Marie, 20 ans, étudiante : « Quand j’ai connu les distributions de la Croix-Rouge ça m’a apporté un certain réconfort »

Marie, 20 ans, étudiante : « Quand j’ai connu les distributions de la Croix-Rouge ça m’a apporté un certain réconfort »
Publié le 15/12/2021

A 20 ans, Marie est en deuxième année de sociologie à Tours. Elle doit subvenir seule à ses besoins, alors que sa situation est complexe puisqu’elle ne perçoit pas d’aide au logement et n’a pas réussi à trouver de job étudiant. C’est avec un emprunt bancaire qu’elle a dû débuter sa vie étudiante. « Au début du mois, j’ai 100 € en tout sur mon compte. Je garde 70 € pour la nourriture du mois, et 30 € pour les petits à-côtés. » Pour autant, Marie finit souvent à découvert dans le mois et ne parvient pas à se nourrir à sa faim. 

Une rencontre décisive avec les bénévoles de la Croix-Rouge 

Fin septembre 2020, Marie entend parler des distributions alimentaires alors qu’elle se trouve dans son université. Elle décide alors de se rendre au camion réfrigéré de l’épicerie solidaire Croix-Rouge qui se gare un mardi sur deux à côté de l’université, accompagnée d’une amie. Pour seulement 4€, elle repart avec un sac rempli de denrées alimentaires : des fruits, des légumes, des produits laitiers, de la viande ou encore de l’épicerie. « J’ai pu avoir accès à des produits que je ne pouvais pas acheter au supermarché ». 

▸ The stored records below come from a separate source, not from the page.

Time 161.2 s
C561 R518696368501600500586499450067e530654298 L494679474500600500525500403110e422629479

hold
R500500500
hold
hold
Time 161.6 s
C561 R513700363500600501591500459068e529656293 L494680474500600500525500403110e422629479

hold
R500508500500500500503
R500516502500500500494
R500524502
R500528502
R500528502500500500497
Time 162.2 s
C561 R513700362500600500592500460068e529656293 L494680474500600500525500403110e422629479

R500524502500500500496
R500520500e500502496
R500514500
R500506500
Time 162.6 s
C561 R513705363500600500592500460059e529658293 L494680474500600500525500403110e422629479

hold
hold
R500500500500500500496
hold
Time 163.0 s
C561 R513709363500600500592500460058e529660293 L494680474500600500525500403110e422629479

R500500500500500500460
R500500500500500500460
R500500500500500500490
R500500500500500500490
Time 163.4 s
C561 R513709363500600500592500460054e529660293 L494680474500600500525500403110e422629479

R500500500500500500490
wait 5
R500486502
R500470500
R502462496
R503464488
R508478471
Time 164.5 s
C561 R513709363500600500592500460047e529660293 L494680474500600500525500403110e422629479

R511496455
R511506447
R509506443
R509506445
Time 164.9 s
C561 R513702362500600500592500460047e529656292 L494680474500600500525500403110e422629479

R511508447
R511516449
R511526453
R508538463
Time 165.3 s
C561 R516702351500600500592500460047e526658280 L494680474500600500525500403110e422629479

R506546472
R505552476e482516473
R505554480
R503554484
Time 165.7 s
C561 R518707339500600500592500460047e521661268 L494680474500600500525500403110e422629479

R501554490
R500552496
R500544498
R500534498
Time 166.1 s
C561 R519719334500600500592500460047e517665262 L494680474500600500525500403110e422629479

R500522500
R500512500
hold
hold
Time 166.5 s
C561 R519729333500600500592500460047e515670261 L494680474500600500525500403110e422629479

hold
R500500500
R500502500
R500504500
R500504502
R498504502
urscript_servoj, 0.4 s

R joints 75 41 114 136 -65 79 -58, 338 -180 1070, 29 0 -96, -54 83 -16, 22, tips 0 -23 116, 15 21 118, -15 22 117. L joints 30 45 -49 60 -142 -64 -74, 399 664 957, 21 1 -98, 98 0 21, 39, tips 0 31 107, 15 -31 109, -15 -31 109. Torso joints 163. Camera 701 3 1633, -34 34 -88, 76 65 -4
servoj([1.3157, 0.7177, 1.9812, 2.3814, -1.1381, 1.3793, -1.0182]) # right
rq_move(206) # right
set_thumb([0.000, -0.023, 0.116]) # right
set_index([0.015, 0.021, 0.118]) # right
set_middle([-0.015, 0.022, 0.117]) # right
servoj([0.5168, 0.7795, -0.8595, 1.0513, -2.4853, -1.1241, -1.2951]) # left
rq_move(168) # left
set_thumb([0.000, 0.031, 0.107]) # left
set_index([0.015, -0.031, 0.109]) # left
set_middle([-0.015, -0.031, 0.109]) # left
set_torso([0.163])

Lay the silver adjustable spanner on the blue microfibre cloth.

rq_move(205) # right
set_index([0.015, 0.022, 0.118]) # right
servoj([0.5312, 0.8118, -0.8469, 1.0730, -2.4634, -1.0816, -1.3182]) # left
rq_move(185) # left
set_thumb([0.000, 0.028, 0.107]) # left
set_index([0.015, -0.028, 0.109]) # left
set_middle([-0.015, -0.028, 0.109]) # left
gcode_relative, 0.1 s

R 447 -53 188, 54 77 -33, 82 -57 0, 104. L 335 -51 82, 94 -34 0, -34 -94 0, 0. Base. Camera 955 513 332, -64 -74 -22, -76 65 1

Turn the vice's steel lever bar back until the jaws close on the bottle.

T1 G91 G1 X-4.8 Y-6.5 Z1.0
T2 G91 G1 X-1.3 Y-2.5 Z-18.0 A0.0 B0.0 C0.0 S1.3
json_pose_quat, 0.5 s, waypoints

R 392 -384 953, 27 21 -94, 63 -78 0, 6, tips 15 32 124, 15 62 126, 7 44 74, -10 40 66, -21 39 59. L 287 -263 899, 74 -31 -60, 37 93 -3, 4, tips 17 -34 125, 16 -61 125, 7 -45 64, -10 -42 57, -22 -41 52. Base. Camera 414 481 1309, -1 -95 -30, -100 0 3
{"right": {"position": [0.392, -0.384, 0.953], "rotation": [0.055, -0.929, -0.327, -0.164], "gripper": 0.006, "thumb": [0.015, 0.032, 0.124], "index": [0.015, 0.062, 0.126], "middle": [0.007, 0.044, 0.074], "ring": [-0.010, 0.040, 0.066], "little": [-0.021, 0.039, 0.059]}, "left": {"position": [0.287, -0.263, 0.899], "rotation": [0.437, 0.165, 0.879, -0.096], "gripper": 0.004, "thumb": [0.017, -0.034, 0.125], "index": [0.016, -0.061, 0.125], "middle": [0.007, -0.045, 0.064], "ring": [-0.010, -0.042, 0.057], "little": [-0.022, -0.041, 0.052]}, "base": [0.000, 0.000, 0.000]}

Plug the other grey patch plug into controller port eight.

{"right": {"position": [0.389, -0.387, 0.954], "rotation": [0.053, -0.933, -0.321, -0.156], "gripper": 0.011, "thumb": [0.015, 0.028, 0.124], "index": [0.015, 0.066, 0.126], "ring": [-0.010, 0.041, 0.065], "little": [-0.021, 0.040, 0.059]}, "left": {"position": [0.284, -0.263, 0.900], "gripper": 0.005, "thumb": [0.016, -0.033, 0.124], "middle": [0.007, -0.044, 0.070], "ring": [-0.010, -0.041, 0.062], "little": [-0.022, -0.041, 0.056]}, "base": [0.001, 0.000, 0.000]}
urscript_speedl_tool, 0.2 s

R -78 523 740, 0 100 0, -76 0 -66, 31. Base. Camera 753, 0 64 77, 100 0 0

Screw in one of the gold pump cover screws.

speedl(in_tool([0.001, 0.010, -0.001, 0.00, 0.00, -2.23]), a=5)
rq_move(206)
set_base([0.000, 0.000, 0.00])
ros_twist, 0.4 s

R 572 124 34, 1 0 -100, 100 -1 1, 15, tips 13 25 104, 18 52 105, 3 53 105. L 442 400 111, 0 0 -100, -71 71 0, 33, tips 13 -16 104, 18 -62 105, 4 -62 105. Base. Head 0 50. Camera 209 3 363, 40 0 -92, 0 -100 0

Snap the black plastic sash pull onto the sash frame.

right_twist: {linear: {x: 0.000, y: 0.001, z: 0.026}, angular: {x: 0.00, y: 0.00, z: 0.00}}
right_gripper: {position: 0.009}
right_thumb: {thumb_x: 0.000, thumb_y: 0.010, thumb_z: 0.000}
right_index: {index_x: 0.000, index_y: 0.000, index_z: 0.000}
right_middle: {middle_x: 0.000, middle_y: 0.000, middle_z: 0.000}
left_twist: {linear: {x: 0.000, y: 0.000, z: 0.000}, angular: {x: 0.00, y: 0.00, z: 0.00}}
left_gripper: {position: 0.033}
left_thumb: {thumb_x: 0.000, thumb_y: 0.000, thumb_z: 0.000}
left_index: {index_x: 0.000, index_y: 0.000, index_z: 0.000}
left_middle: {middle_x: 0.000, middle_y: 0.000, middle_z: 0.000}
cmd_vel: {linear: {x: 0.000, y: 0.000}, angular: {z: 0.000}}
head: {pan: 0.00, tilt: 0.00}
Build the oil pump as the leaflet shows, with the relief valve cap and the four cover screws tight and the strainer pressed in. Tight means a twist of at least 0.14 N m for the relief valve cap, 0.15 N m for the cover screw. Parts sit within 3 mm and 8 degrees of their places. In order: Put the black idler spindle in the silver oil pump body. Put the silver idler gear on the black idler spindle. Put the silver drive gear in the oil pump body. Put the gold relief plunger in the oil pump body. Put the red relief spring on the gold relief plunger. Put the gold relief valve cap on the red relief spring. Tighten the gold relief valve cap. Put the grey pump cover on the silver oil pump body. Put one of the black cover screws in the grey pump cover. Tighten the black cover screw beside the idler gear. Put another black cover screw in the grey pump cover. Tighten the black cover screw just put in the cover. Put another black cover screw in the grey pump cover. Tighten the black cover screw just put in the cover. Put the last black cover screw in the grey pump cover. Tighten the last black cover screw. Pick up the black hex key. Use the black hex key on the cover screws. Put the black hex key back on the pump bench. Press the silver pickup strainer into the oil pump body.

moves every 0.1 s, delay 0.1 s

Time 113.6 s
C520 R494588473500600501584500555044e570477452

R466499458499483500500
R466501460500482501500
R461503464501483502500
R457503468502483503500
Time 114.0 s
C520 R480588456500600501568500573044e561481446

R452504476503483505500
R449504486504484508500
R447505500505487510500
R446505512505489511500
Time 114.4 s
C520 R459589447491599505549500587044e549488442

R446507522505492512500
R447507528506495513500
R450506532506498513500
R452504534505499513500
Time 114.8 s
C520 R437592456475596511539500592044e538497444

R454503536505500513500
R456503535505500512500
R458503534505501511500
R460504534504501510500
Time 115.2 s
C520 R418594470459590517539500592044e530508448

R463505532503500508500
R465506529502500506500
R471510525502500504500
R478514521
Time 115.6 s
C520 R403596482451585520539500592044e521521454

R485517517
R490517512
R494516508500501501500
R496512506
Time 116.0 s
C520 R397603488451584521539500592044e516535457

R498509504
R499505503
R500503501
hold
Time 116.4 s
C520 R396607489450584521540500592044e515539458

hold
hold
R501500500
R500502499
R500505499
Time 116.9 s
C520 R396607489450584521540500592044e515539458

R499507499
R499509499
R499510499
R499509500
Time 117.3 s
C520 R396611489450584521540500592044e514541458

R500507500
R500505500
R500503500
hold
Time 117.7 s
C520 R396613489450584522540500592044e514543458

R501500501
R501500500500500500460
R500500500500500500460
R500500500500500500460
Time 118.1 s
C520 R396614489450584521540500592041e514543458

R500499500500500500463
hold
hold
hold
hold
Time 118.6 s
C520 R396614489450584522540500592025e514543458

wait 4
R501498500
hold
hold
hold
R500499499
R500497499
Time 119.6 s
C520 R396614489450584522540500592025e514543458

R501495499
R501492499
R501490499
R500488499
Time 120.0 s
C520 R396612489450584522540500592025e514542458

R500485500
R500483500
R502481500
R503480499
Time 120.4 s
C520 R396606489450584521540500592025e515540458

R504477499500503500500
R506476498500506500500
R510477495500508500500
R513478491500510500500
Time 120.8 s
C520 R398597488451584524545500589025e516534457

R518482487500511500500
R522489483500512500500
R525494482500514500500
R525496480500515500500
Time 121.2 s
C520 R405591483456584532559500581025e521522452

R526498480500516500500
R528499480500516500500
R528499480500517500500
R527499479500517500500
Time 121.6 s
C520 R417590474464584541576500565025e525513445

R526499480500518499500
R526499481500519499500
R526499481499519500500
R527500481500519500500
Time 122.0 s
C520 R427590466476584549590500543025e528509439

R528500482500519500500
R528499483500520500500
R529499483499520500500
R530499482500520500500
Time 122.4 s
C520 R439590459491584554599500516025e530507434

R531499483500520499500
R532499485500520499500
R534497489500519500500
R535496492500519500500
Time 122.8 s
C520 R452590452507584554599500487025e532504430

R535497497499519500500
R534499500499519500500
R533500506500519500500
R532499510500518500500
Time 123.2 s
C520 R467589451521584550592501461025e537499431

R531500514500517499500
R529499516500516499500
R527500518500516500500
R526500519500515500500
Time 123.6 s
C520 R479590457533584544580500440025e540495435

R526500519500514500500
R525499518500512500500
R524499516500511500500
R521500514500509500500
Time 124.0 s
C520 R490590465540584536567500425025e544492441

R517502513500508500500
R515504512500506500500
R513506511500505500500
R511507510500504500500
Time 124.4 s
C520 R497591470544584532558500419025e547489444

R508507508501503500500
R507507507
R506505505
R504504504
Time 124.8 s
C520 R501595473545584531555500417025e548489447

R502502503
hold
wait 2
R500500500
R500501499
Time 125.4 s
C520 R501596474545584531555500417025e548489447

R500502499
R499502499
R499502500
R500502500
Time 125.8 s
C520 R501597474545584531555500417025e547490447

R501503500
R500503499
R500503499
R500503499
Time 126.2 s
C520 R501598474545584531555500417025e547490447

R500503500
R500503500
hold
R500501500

La distribution attire de nombreux étudiants comme Marie. Outre une aide alimentaire, elle y trouve aussi du soutien et parle de son quotidien, notamment avec Olivier, retraité depuis peu, qui dédie ses mardis à l’aide auprès des étudiants qui sont dans le même cas que Marie. 

« Ça nous a beaucoup apporté toute l’année »

Grâce à la relation de confiance qui s’est créée avec les bénévoles présents, elle finit par apporter son soutien durant la distribution : « On n’est pas tout seuls, on s’entraide comme on peut ». Elle a retrouvé un lien social important. « Les bénévoles étaient très agréables, avec une relation presque amicale ». 

Toute l’année, Marie a ainsi pu se préparer des repas sains, avec un budget « mieux réparti, (pour) pouvoir se faire un peu plus plaisir à côté ». 

Loin d’être “une solution de dernier recours”, Marie s’est sentie encouragée à se rendre à la Croix-Rouge. « Nous c’était un sentiment d’espoir et pas du tout de honte ».